Wikus is a bureaucratic simpleton thrust into a situation far beyond his grasp. One of the major things I enjoyed about the film was watching the development of his character. With every plot twist, I had to wonder -- is he beginning to see? Does he understand now what he's been a part of? Is he beginning to get a better sense of life from the Prawns' point of view?
It was that constant character suspense -- do I want to root for Wikus yet or not? -- that was part of what made the movie such an edge-of-the-seat experience for me.
Your mind is clear / The things that you fear / Will fade with how much you / Believe what you hear
Sure, I'll take on that strawman.
1. "You don't know; you're not an alien." Christopher may be bipedal and his offspring may have some charmingly human-child-like qualities, but the amount we don't know about him (if "him" is even the best word to use) far outweighs what we do know. What he's actually thinking may be radically different than what we'd expect.
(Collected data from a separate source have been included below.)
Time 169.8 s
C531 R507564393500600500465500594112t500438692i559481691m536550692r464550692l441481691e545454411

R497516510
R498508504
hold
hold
Who says that an alien is EVER going to act like a psychologically sound person? (This movie immediately made me think of "The Sparrow" by Mary Doria Russell, an excellent novel of human-alien dys-interaction.)
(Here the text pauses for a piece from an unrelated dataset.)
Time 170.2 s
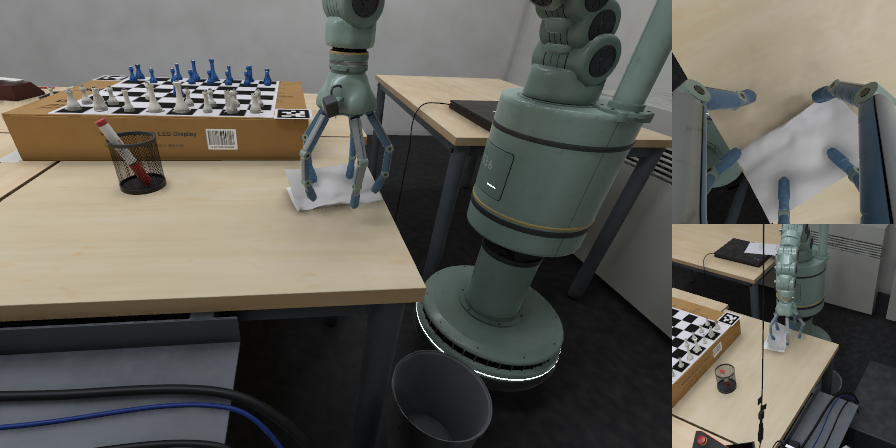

2. What we do know about Christopher is that yes, he has been working on some sort of plan for 20 years, which at least one part of is to get the big ship working again and "go for help", whatever that means. We really don't know much beyond that about either the alien or the plan.
3. We assume that the subtitles at the bottom of the screen are accurate translations of what the aliens are saying and are reflections of their true intentions. About a third of the way through the movie, I started thinking about the bemusing and often bizarre subtitles on anime, and immediately threw the "accurate translation" assumption away. And I now suspect that mistranslation may be an underlying theme of the film, much like "Lost In Tokyo". Really, how could it not be?
Case in point: the aliens show up with enough firepower to easily take over South Africa, if not a much larger part of the Earth. Yet they don't even try. Why is that? What are they up to? Is the shipload of seeming refugees perhaps a sort of test? Judging human society by how we treat the untouchables (or, as it turns out, our prisoners)? Or is it a front for agents like Christopher to carry out a hidden agenda? Or are they simply...alien?
So, yeah, I call un-BS. And I'm very curious to see how things play out in the sequel.
All the TV interviews were real unscripted questions asked of real South Africans on illegal immigrants in South Africa. I quote from here: To give the short a realistic feel, Blomkamp interviewed real people about the influx of immigrants into real-life Johannesburg; their frank answers to questions about Zimbabweans and other refugees were transformed into documentary-style commentary on extraterrestrials unwanted by a fearful local population. (See Alive in Joburg below.)
Everyone harping on about how this is about Apartheid is wrong. It's about modern, everyday xenophobia, alive and kicking in place like South Africa and havens of moral rectitude like the US of fucking A where just as many people hate foreigners because they're, uhm, foreign as people anywhere else do.
But no, it's set in South Africa, so it must be about Aparthied, right? I mean nothing else ever happened there, right?
I thought it was more about refugee camps. Of course, apertheid is an obvious element, but much of it is also a commentray on the vast number of displaced people currently living in squalor and treated with disregard by the authorities and population in general.
... and then they built the supercollider.